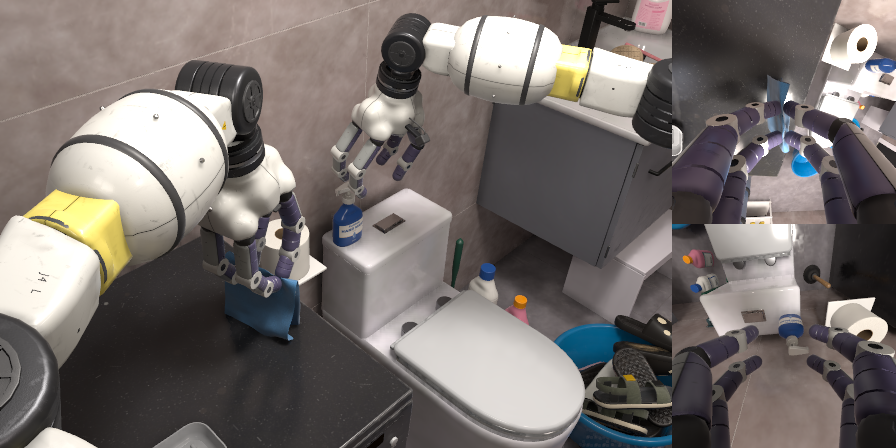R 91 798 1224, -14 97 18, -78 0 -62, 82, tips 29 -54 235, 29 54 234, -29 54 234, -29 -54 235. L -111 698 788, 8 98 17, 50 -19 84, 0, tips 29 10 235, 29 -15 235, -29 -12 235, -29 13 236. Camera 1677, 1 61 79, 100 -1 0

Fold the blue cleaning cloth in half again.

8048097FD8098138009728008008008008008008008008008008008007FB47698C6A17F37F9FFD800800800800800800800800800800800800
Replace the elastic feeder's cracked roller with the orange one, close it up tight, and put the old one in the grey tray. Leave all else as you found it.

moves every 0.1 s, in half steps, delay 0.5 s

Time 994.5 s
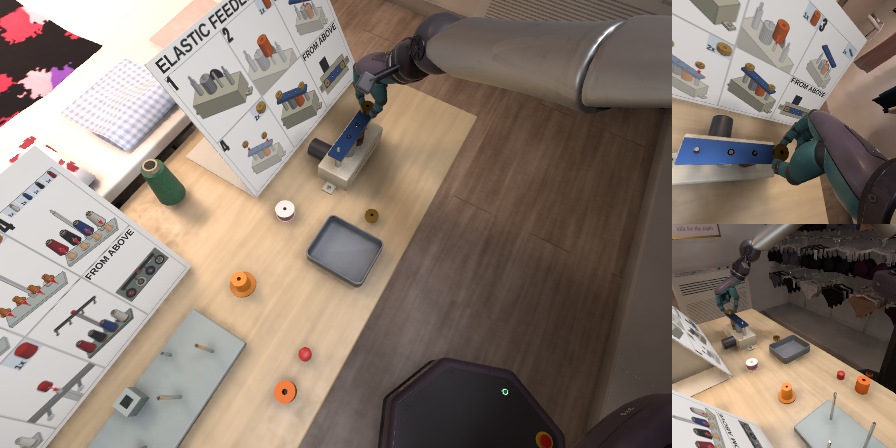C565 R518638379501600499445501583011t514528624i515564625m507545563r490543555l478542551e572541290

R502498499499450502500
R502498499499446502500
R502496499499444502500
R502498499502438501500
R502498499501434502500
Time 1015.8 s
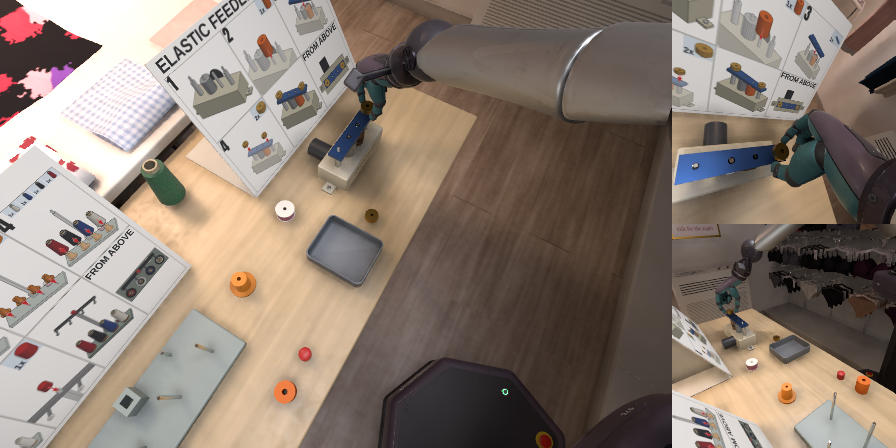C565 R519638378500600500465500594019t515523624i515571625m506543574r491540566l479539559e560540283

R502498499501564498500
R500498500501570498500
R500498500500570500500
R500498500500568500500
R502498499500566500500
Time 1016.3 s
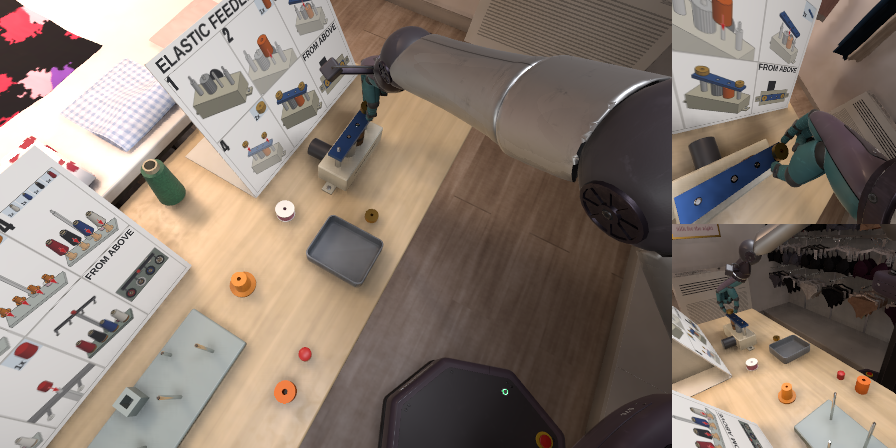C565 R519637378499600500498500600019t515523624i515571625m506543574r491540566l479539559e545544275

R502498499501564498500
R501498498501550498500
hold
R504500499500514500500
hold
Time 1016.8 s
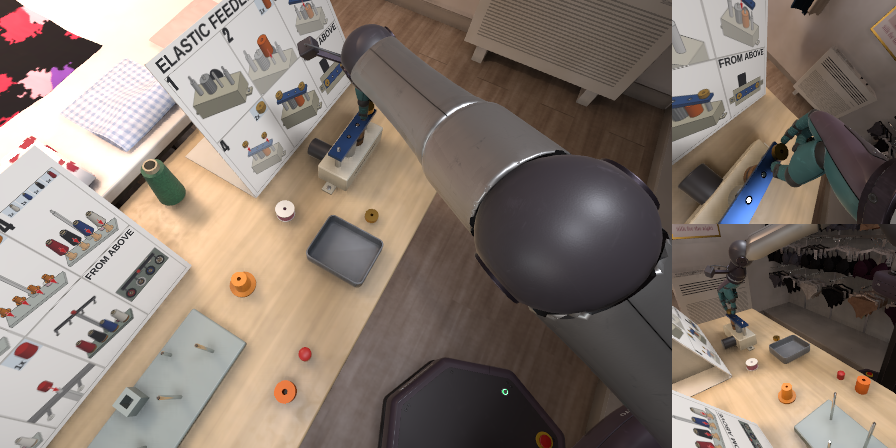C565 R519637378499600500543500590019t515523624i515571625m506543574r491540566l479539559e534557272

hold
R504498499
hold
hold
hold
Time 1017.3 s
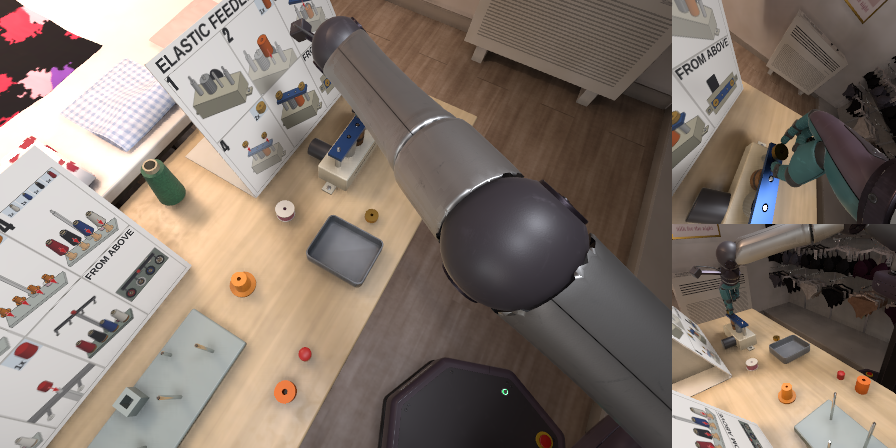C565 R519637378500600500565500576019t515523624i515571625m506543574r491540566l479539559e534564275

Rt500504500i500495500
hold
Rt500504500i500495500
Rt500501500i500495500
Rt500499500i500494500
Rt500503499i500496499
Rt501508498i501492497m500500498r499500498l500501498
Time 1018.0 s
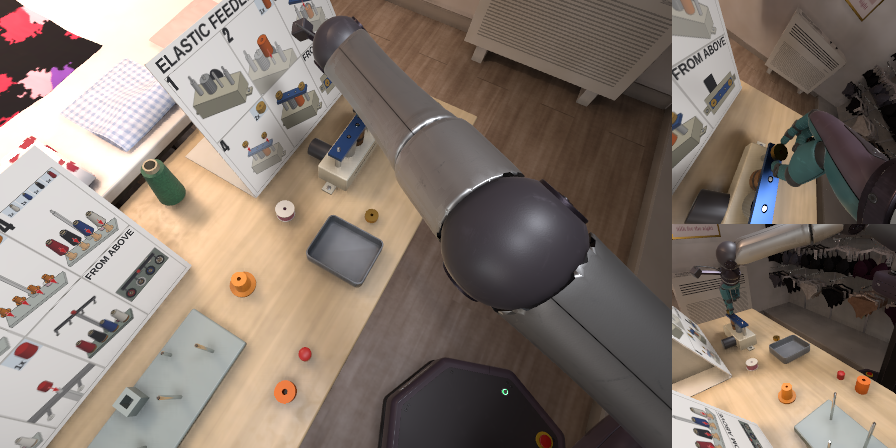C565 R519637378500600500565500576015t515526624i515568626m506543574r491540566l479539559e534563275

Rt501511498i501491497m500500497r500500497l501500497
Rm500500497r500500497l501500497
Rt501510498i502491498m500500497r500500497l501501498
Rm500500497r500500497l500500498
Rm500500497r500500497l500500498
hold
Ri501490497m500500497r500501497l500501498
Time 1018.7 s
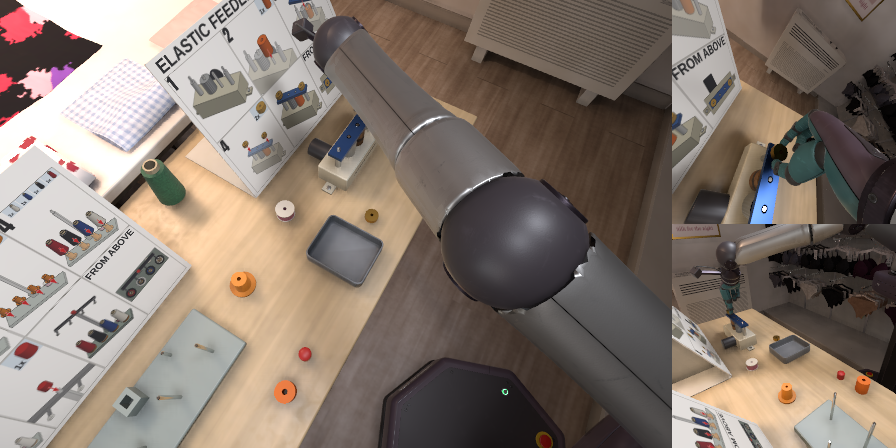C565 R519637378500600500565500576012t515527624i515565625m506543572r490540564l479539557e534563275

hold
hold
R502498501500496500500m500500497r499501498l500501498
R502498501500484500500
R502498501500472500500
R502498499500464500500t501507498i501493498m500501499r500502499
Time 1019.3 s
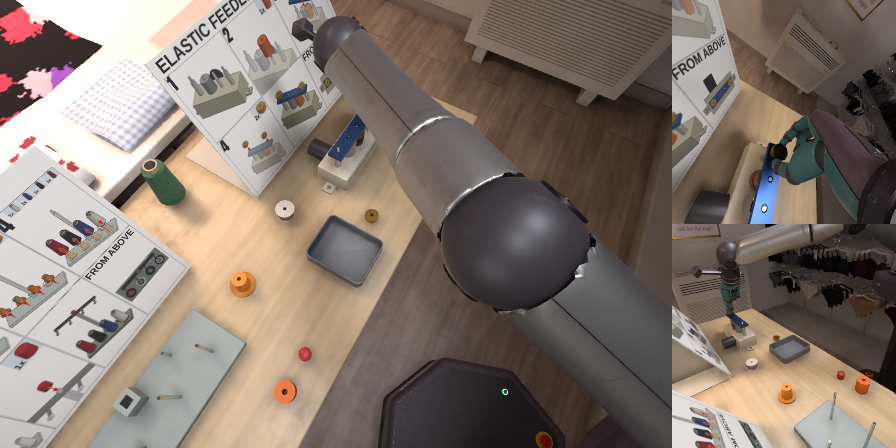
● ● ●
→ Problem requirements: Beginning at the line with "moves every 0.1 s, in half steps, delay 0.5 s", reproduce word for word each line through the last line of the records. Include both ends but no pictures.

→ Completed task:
moves every 0.1 s, in half steps, delay 0.5 s

Time 994.5 s
C565 R518638379501600499445501583011t514528624i515564625m507545563r490543555l478542551e572541290

R502498499499450502500
R502498499499446502500
R502496499499444502500
R502498499502438501500
R502498499501434502500
Time 1015.8 s
C565 R519638378500600500465500594019t515523624i515571625m506543574r491540566l479539559e560540283

R502498499501564498500
R500498500501570498500
R500498500500570500500
R500498500500568500500
R502498499500566500500
Time 1016.3 s
C565 R519637378499600500498500600019t515523624i515571625m506543574r491540566l479539559e545544275

R502498499501564498500
R501498498501550498500
hold
R504500499500514500500
hold
Time 1016.8 s
C565 R519637378499600500543500590019t515523624i515571625m506543574r491540566l479539559e534557272

hold
R504498499
hold
hold
hold
Time 1017.3 s
C565 R519637378500600500565500576019t515523624i515571625m506543574r491540566l479539559e534564275

Rt500504500i500495500
hold
Rt500504500i500495500
Rt500501500i500495500
Rt500499500i500494500
Rt500503499i500496499
Rt501508498i501492497m500500498r499500498l500501498
Time 1018.0 s
C565 R519637378500600500565500576015t515526624i515568626m506543574r491540566l479539559e534563275

Rt501511498i501491497m500500497r500500497l501500497
Rm500500497r500500497l501500497
Rt501510498i502491498m500500497r500500497l501501498
Rm500500497r500500497l500500498
Rm500500497r500500497l500500498
hold
Ri501490497m500500497r500501497l500501498
Time 1018.7 s
C565 R519637378500600500565500576012t515527624i515565625m506543572r490540564l479539557e534563275

hold
hold
R502498501500496500500m500500497r499501498l500501498
R502498501500484500500
R502498501500472500500
R502498499500464500500t501507498i501493498m500501499r500502499
Time 1019.3 s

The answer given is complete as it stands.